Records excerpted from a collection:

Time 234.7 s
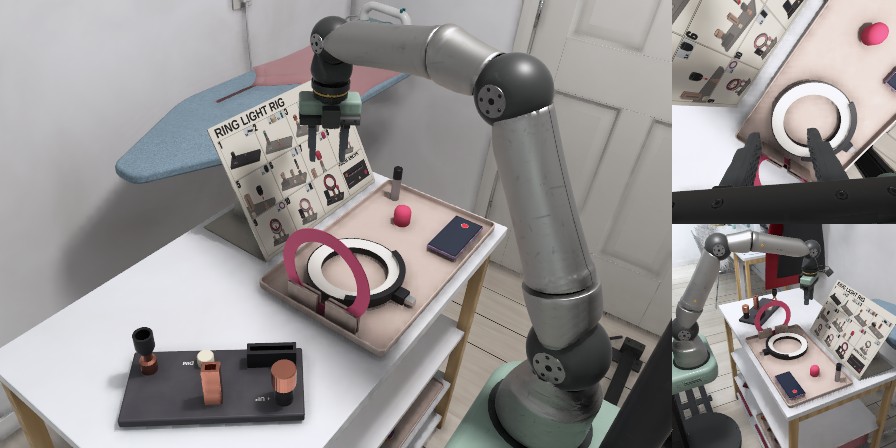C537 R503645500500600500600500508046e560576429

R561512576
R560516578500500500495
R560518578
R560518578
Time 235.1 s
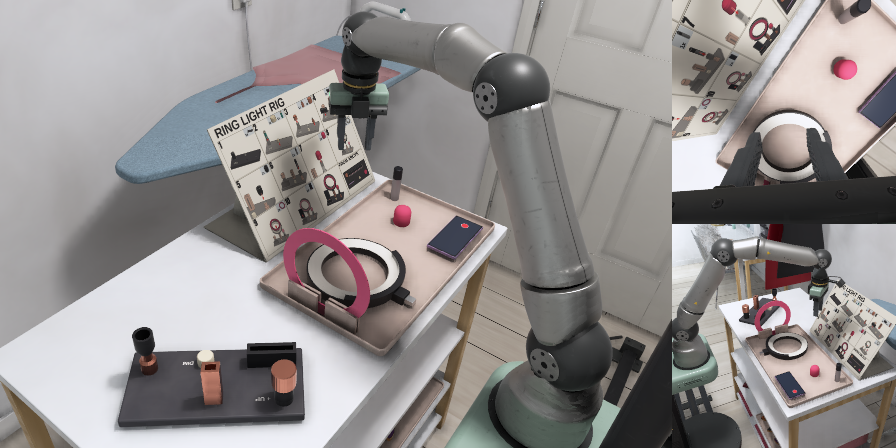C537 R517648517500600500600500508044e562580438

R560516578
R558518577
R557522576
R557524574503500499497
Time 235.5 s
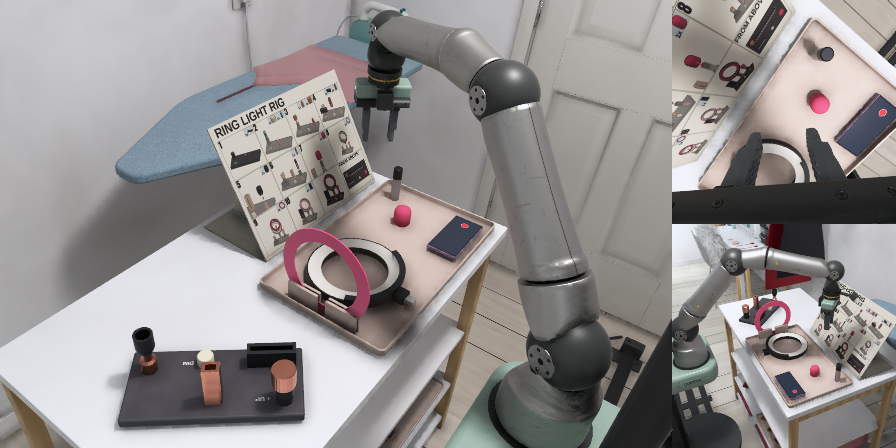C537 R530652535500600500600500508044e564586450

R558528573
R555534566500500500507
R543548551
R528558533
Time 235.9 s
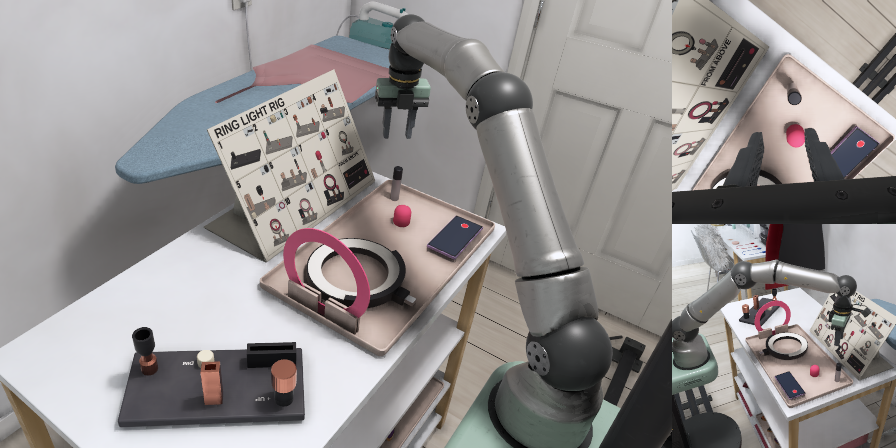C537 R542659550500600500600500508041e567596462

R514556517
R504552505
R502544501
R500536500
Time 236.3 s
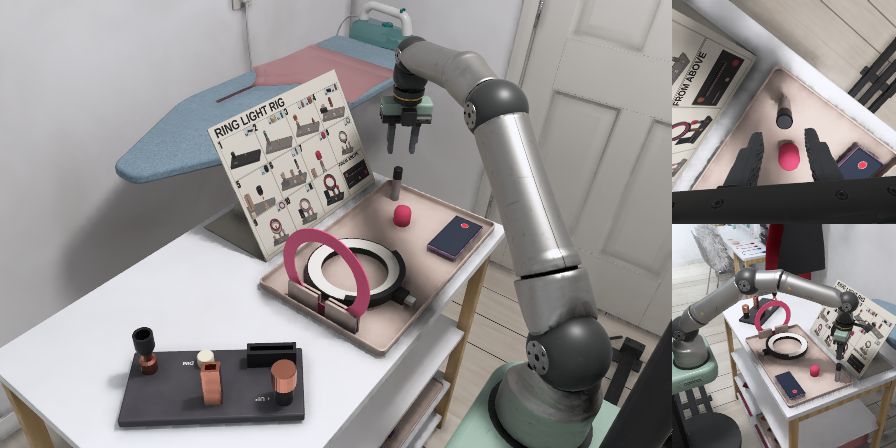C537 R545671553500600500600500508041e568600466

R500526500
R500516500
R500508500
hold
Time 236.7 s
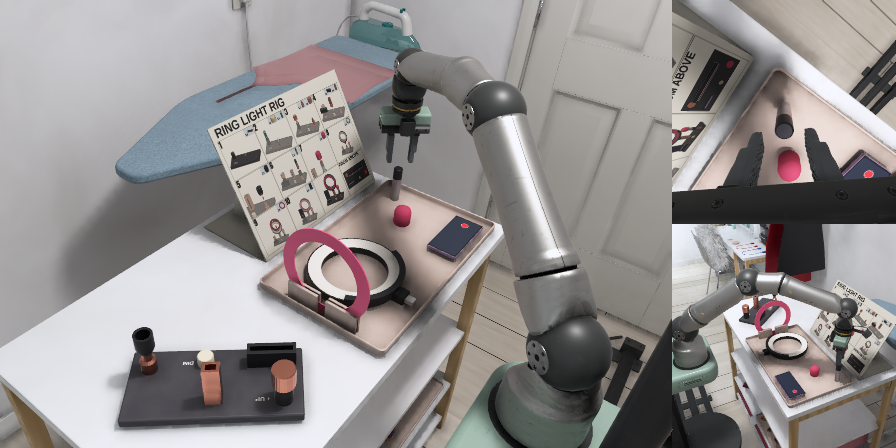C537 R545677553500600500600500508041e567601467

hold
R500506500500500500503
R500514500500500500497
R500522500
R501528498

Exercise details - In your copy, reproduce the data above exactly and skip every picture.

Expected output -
Time 234.7 s
C537 R503645500500600500600500508046e560576429

R561512576
R560516578500500500495
R560518578
R560518578
Time 235.1 s
C537 R517648517500600500600500508044e562580438

R560516578
R558518577
R557522576
R557524574503500499497
Time 235.5 s
C537 R530652535500600500600500508044e564586450

R558528573
R555534566500500500507
R543548551
R528558533
Time 235.9 s
C537 R542659550500600500600500508041e567596462

R514556517
R504552505
R502544501
R500536500
Time 236.3 s
C537 R545671553500600500600500508041e568600466

R500526500
R500516500
R500508500
hold
Time 236.7 s
C537 R545677553500600500600500508041e567601467

hold
R500506500500500500503
R500514500500500500497
R500522500
R501528498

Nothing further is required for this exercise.